Binoculars, camo gear, an accurate rifle of .243 Winchester and up, local knowledge or guidance, an understanding of your
quarry and it’s ecology, plus lots of patience, are prime requirements when stalking hog stags in known locations. In fact, to hunt Sunday Island, you must regularly pass marksmanship tests and written exams, mostly on safety and hog deer regulations and hunting behaviour.
These dainty, diminutive deer are not difficult to kill – but you must anchor your target to the spot with a single shot. Or risk losing it if it runs into thick stuff to die.
I have previously written about my biggest hog stag; how I shot it with a .30/06, it went down, got up and staggered off into the bush, leaving me emotionally gutted. I searched for it for hours, but extraordinarily Steve Mathews found it after midnight with a torch 70 metres from where I had dropped it. He’d done this dozens of times and it’s one of his unrequired services.
Like all the Asian deer, hog deer are tenacious and best not shot running between bushes. I’ve twice on five successful stag hunts been forced to track wounded game into thick scrub, a challenging pursuit, let me assure you. All my shot deer have been recovered.

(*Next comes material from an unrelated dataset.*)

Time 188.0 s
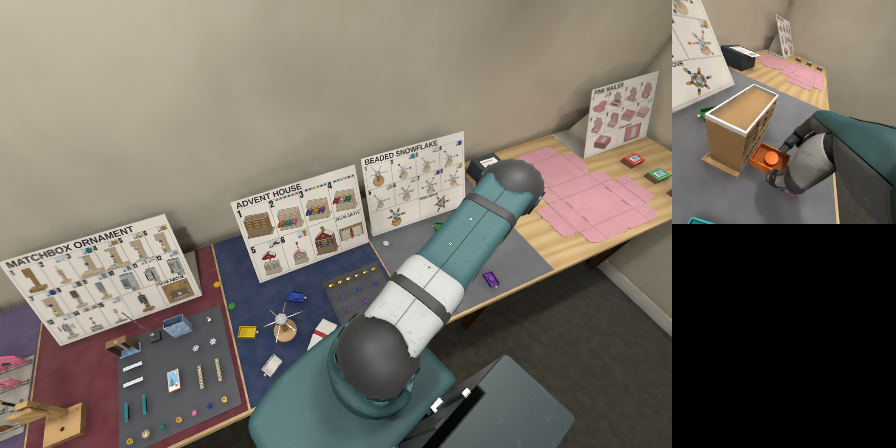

You find your quarry, assess its antlers, take your time with the shot and hit it in the boiler room, anchoring it immediately. Do that and you’ve scored one of the greatest little game animals in the world. On Sunday Island, you’ve done it all by yourself for there’s no one to guide you on your block. Hog stag hunting this way is trophy hunting at its most basic. Are you up to the challenge?